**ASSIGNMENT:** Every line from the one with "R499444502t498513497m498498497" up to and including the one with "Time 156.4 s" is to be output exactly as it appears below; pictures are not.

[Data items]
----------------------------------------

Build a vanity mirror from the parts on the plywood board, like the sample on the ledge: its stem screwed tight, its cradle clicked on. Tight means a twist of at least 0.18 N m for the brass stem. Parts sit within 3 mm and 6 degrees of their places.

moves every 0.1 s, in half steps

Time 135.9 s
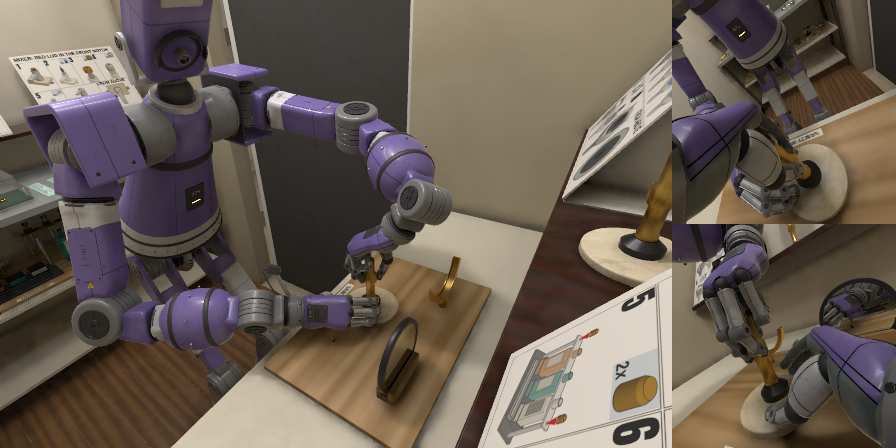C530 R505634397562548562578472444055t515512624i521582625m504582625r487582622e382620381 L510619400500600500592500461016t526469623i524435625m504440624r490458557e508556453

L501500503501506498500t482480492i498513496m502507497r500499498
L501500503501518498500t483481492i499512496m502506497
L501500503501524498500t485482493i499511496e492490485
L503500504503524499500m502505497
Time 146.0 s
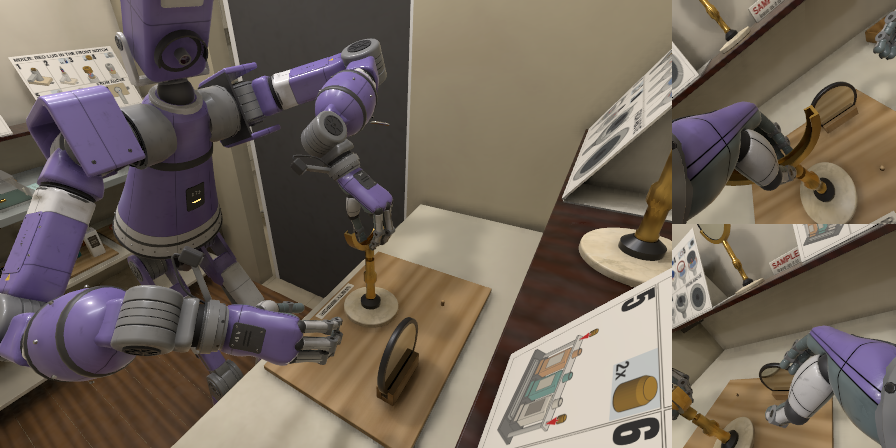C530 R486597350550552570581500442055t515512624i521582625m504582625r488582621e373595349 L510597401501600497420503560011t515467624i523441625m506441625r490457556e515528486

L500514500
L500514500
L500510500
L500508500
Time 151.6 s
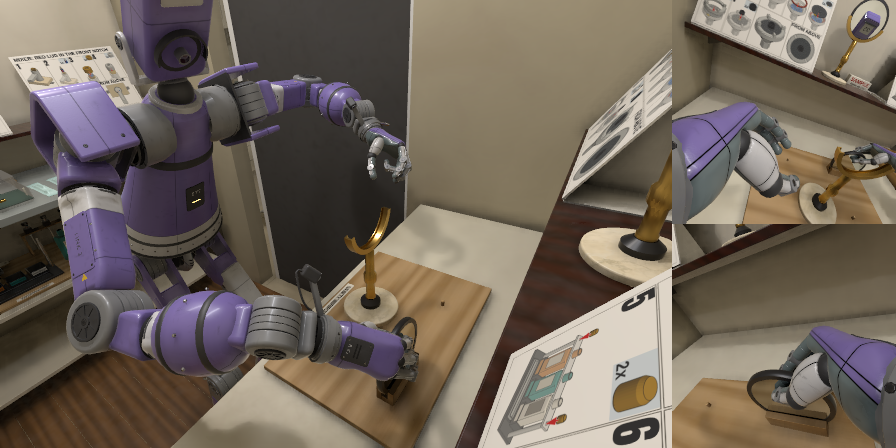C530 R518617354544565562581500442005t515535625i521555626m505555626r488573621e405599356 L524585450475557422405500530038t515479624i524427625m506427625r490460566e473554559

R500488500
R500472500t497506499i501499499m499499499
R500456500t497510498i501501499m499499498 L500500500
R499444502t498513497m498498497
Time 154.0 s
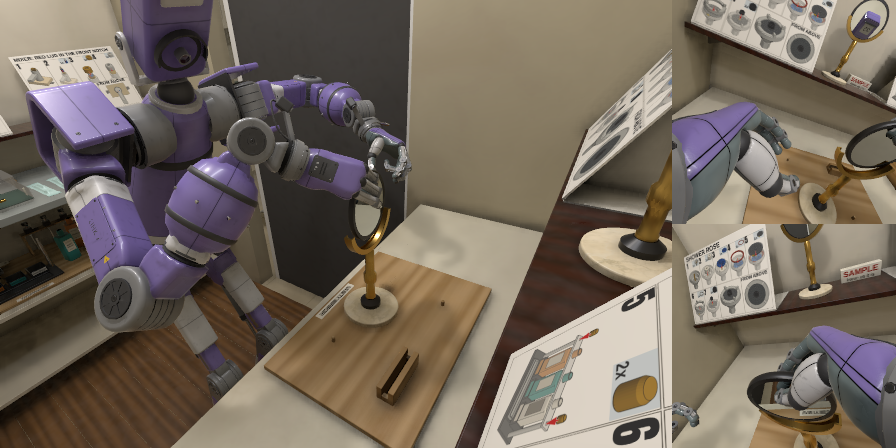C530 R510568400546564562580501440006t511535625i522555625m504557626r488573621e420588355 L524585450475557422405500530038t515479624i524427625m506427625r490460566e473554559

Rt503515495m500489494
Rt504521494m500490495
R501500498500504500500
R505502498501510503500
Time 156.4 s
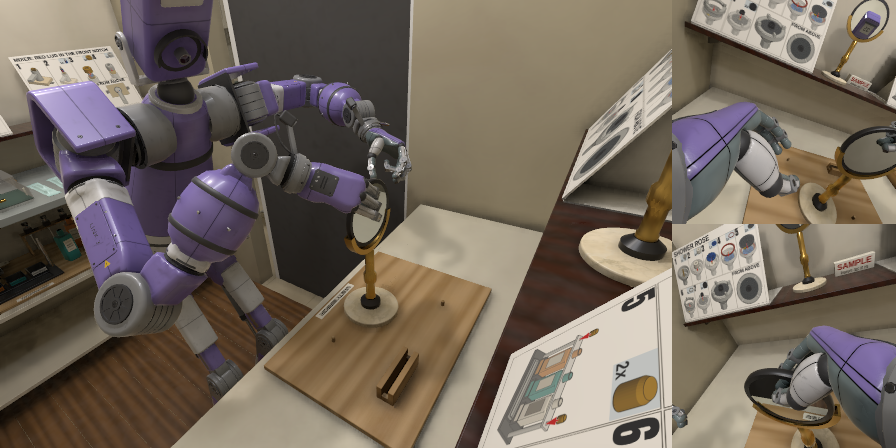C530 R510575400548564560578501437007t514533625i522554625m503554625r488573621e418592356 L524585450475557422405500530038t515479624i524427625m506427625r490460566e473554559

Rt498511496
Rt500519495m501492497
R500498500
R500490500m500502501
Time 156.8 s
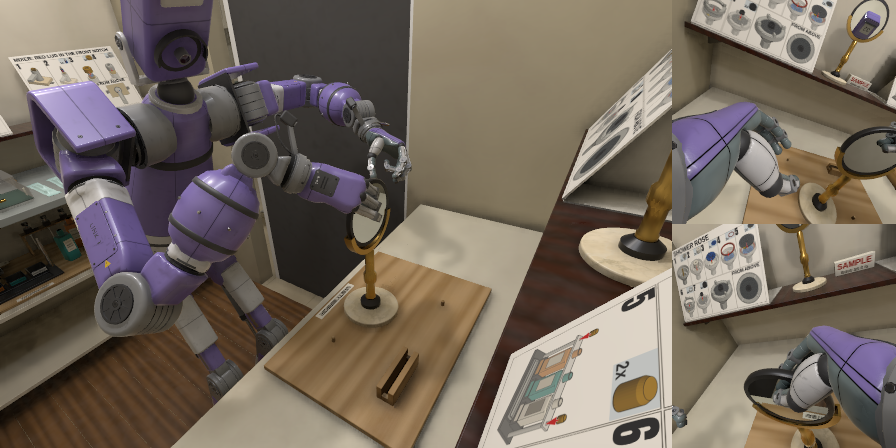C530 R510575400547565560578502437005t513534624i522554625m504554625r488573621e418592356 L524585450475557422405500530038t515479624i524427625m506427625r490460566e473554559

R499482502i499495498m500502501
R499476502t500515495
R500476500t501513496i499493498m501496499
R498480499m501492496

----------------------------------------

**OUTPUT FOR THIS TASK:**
R499444502t498513497m498498497
Time 154.0 s
C530 R510568400546564562580501440006t511535625i522555625m504557626r488573621e420588355 L524585450475557422405500530038t515479624i524427625m506427625r490460566e473554559

Rt503515495m500489494
Rt504521494m500490495
R501500498500504500500
R505502498501510503500
Time 156.4 s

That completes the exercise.